The DUP’s electoral pact with the UUP during the Westminster election, which saw the UUP take Fermanagh South Tyrone and the DUP’s south Antrim seat, has emboldened that party. Afraid of being gobbled up by the DUP or Jim Allister’s TUV, the UUP leader Mike Nesbitt has embarked on a political strategy to present his party as effective in challenging republicans and the DUP as impotent. Hence this contrived crisis. Thus far Nesbitt has succeeded even though there have been extraordinary moments of incoherence, contradictions and confusion during his contribution to debates on recent news programmes.

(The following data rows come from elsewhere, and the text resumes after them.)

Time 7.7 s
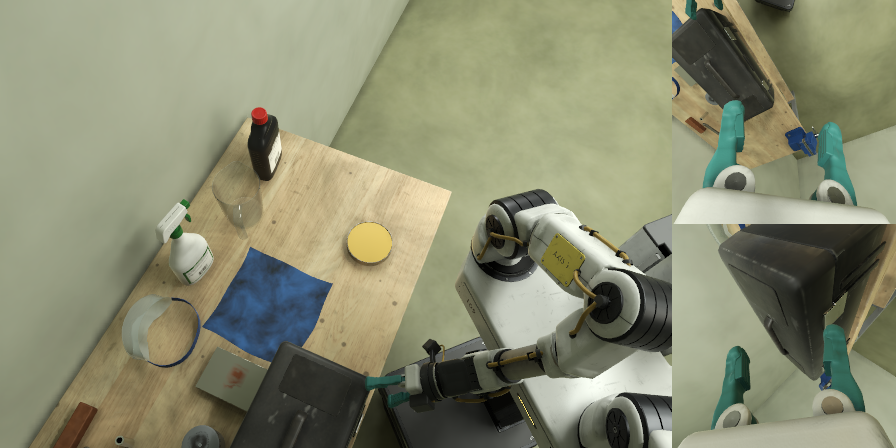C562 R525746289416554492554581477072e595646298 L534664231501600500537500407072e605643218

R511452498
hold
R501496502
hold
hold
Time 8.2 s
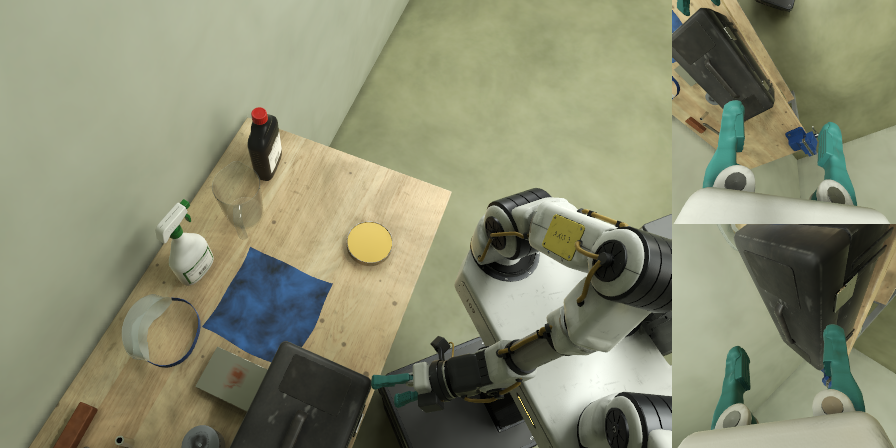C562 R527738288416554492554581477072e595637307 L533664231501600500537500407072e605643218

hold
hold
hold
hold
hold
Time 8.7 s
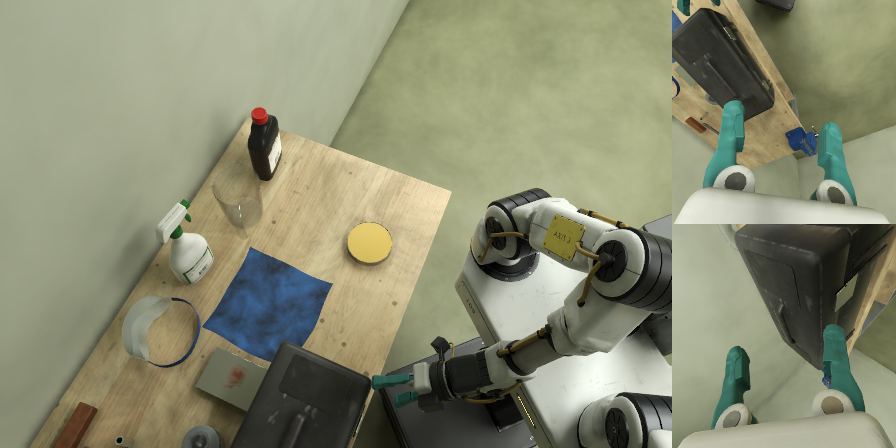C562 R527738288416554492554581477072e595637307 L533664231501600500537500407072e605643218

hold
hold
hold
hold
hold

Sinn Féin’s position was well articulated by Bobby Storey on Sunday during his press conference. ‘The IRA is gone, stood down. It’s not coming back. The only republican organisation is Sinn Féin. The only republican leadership is the Sinn Féin leadership.’

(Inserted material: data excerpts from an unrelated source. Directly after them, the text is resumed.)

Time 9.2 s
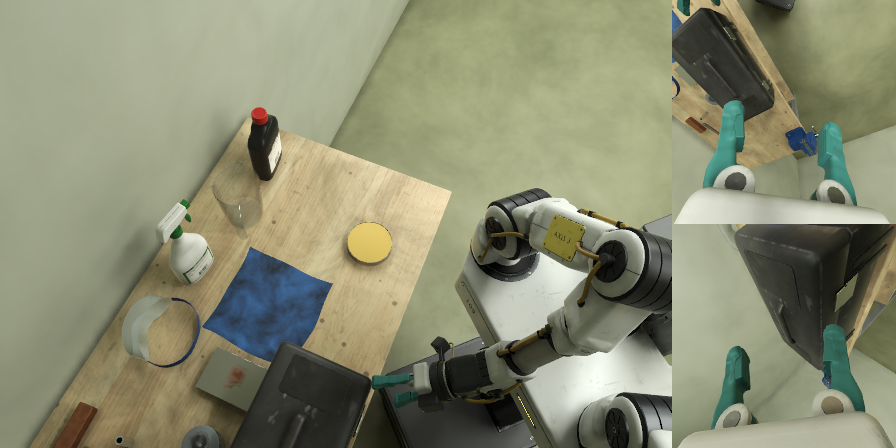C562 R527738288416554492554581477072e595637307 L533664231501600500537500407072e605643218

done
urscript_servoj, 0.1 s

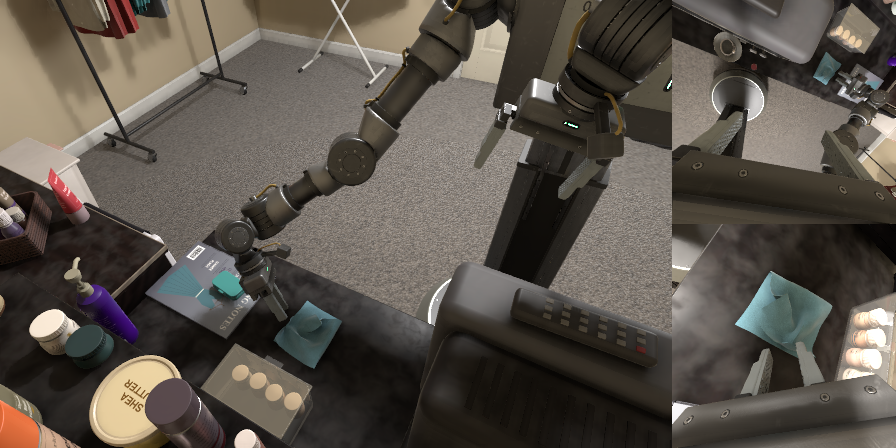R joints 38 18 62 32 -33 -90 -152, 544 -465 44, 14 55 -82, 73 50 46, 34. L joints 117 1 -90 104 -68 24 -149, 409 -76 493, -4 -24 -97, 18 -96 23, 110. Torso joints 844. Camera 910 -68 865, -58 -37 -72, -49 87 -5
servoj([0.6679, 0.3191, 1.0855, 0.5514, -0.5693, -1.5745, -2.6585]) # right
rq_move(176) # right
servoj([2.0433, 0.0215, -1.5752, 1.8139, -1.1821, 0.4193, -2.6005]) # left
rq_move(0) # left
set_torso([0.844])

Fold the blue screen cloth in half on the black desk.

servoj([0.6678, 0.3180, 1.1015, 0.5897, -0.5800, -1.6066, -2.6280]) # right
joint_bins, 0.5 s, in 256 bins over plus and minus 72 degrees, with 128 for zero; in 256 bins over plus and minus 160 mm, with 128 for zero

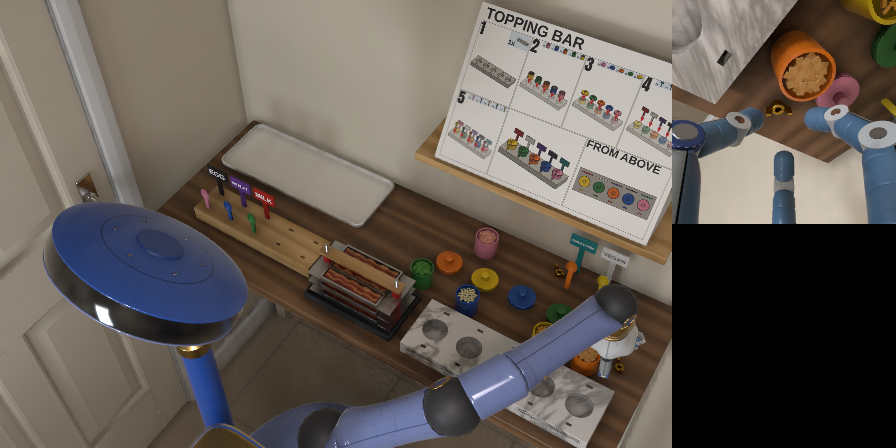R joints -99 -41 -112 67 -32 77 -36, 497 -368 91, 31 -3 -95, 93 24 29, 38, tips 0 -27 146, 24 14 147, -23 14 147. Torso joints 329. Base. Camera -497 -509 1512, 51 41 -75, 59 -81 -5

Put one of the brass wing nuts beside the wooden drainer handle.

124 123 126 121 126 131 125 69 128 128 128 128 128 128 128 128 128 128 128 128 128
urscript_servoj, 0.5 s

It is important also to remember that there are other matters tied up in this crisis. These include the absence of a workable budget, outstanding issues arising from the Good Friday and other agreements, including Acht na Gaeilge, a Bill of Rights and the failure to implement the Stormont House Agreement.

The threat by the British Secretary of State that she will legislate on welfare matters is not helpful. It is however typical of the approach of this British government to the process. For almost five years it disconnected from the agreement. So too did the Irish government. As co-equal guarantors of the Good Friday Agreement their  responsibility is to uphold its integrity and implement it in full.

The Taoiseach needs to make the north a priority. Over the last few years he has virtually abandoned his responsibilities. It is a reality that clumsy interventions at times of crisis are no substitute for long-term engagement and the strategic consistency which is what is required.

For our part Sinn Féin will respond to all of these events in a calm and reasonable manner. We refuse to kneejerk. Sinn Féin will also engage in any talks in good faith and determined to find resolutions and agreement on all outstanding matters. But We will not accept or tolerate a situation in which the democratic rights of our electorate are not recognised and valued on the same basis as those of other parties.

Nor will be lectured to by unionist parties who turn a blind eye to loyalist violence and who work with loyalist paramilitary groups in pursuit of mutually agreed political objectives – like getting sectarian marches through nationalist areas.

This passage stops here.